Tuesday, August 3, 2010

Artology – Session I, in sum

Posted on by bridgetcarroll

   They say that all good things must come to an end; and Artology was no exception. While the first session of camp went by as quickly as it came, the memories shared and the lessons learned during those 4 weeks would surely last a lifetime.
   During their Artology experience, students learned about the local watershed – the Tookany/Tacony-Frankford Watershed – and the different parts of an ecosystem; exploring both the scientific as well as the artistic aspects of nature and the environment. Through the ‘Artology approach’ to studying the environment, for example, students would begin with water testing and observation in the morning; followed by painting and other art projects inspired by what they had observed earlier that day. By taking such an approach to environmental studies, students came to see how interconnected these two seemingly polar fields (art and science) really are in nature.
   Aside from the projects and experiments they did on a daily basis, the students were also charged with the task of designing and constructing their own Rain Garden – a large-scale, multipurpose art installation that would serve to both beautify the community and better the environment by aiding in the water cycle process – in a local abandoned lot in Germantown. The students spent weeks working on their individual projects – each student making about 20 ‘plants’ – and planning and prepping the garden as a group. It was a lot of hard work for everyone involved, but it all paid off in the end: the students were rewarded with an incredibly successful debut exhibition, with dozens of family, friends, and even community members in attendance; all there to admire their work.
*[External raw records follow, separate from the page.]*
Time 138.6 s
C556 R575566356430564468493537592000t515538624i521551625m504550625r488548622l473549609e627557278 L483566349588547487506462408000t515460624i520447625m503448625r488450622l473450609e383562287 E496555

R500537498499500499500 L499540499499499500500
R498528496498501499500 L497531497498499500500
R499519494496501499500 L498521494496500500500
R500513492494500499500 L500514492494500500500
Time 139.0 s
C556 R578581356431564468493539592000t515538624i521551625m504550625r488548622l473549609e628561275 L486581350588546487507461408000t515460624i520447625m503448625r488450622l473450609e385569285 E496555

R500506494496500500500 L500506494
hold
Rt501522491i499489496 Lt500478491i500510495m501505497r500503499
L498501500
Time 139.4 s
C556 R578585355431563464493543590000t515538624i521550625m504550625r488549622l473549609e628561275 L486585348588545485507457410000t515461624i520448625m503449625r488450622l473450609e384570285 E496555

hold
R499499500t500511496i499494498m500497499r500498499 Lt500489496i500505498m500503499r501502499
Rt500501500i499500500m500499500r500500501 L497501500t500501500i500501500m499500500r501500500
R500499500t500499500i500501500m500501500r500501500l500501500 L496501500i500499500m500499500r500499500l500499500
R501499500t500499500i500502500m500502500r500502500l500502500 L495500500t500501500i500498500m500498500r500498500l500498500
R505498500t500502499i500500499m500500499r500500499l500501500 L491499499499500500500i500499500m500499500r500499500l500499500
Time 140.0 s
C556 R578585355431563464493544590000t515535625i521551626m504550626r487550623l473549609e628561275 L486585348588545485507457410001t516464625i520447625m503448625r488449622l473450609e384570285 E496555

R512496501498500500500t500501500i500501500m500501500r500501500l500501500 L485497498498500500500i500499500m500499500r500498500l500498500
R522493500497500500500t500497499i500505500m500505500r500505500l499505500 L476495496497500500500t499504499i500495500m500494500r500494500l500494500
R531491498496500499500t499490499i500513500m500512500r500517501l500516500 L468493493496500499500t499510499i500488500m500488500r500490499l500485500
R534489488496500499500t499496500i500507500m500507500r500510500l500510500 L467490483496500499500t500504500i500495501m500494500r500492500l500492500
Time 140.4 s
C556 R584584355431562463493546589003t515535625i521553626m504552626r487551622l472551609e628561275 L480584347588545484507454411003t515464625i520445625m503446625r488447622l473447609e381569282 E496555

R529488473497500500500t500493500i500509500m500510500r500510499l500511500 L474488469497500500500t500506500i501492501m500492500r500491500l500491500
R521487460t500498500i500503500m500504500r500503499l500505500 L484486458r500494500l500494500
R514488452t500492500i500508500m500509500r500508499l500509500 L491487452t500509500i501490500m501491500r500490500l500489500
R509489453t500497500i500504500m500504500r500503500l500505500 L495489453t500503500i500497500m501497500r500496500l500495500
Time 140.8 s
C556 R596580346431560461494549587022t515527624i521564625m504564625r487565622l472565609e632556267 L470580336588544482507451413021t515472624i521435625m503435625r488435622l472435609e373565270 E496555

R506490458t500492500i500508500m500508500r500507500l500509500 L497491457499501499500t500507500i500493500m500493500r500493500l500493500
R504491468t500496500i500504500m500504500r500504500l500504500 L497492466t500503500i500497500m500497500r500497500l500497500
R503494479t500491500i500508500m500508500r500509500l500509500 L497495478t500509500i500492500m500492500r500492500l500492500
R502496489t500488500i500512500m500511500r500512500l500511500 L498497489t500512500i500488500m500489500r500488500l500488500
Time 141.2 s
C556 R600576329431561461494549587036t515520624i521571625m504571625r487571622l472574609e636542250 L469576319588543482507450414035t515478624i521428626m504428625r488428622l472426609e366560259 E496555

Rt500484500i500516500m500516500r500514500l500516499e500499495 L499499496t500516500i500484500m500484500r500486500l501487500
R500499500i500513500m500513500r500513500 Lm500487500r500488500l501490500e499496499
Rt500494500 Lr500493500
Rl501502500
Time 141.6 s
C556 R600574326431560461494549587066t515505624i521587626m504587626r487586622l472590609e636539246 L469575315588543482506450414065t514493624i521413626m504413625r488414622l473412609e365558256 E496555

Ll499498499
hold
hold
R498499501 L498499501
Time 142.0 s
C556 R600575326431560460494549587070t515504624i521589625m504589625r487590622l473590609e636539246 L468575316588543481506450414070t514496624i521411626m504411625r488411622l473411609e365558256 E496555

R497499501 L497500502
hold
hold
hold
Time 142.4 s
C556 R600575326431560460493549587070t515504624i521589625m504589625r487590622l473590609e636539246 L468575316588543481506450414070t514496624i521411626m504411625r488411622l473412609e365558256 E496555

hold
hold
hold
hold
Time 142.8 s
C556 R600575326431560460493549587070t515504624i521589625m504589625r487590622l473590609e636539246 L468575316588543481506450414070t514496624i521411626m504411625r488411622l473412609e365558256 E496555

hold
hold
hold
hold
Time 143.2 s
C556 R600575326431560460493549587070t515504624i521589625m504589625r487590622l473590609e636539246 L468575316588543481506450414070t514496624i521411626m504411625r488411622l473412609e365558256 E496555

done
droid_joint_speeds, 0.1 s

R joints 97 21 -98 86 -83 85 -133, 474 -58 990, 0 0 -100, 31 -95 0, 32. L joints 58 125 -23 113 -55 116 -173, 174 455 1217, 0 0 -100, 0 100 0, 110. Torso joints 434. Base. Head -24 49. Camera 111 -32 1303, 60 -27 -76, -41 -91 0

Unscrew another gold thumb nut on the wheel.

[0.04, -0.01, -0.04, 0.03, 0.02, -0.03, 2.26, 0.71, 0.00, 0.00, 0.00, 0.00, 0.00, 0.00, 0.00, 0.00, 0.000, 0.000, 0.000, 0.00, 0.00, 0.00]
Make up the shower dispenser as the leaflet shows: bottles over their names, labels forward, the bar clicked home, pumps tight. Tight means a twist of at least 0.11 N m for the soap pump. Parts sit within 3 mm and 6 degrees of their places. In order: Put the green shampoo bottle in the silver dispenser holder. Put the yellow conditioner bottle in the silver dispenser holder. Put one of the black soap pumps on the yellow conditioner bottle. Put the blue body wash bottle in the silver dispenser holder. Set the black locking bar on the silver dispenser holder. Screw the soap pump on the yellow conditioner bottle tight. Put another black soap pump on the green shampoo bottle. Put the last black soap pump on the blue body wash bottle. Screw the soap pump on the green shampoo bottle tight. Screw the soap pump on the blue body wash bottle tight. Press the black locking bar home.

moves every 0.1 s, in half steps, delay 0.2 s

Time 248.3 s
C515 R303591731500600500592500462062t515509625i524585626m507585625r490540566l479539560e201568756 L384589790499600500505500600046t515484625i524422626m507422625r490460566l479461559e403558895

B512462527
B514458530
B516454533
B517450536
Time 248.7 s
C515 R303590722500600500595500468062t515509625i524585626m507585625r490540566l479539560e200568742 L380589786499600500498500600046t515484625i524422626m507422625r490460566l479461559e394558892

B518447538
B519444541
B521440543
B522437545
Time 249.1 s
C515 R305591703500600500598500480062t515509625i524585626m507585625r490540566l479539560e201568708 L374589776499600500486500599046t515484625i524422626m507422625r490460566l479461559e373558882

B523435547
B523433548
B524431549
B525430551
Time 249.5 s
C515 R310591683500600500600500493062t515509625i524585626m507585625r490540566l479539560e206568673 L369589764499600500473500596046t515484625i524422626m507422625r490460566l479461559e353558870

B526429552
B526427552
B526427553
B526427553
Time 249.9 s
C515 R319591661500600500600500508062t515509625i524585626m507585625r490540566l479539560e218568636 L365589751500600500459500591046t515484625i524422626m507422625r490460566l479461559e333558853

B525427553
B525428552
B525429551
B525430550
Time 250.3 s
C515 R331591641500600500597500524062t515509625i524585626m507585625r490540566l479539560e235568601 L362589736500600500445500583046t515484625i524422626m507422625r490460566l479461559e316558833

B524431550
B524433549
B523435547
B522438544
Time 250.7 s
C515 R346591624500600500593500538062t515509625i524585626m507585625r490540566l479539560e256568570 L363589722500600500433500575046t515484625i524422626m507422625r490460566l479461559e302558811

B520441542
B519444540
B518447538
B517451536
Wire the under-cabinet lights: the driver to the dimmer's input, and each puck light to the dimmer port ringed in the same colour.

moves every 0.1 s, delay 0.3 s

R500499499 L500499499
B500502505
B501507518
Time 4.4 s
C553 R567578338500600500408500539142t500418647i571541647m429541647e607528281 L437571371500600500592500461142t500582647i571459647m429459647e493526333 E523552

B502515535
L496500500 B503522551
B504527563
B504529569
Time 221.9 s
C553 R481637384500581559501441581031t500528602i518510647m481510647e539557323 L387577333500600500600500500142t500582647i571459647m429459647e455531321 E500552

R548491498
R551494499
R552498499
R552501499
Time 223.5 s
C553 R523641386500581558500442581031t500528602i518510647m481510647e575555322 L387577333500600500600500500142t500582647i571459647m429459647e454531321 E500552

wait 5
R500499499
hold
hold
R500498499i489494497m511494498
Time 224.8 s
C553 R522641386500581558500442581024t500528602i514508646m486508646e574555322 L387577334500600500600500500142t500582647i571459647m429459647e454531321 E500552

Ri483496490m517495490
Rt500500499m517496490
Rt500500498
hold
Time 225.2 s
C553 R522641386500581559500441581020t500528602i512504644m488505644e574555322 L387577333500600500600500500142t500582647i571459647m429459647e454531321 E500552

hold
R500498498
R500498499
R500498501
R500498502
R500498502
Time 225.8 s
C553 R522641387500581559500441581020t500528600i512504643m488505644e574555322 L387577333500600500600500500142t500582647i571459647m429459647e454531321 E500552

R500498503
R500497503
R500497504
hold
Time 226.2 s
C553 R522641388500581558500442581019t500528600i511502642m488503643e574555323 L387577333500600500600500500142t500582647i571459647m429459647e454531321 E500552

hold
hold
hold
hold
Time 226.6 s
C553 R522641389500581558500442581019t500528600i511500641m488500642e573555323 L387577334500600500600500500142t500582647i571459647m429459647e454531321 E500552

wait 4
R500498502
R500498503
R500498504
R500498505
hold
Jamal hard at work on his plants

Work work work!
Work work work!

Finished products

   As big as the Rain Garden installation may have seemed, even more exciting things still lie ahead for the students: various pieces of the students will be placed on display for the general public at the Philadelphia Museum of Art from August to November, with a special debut picnic by the museum for Artology alum and their families on September 5th. Public exhibitions and service projects such as the the Rain Garden installation and the Art Museum exhibit are just two examples of the impact made on the world by Artology students. The impact made by these students is a lasting one – one that will endure well after Artology is over. These students who first came to Artology merely curious kids have now left true ‘Artologists’ – armed with the knowledge and skills necessary to help make a change in society and to make the world a better place. Artology may be over, but the lessons these kids have learned and the things they will have taken away from it will always stay with them.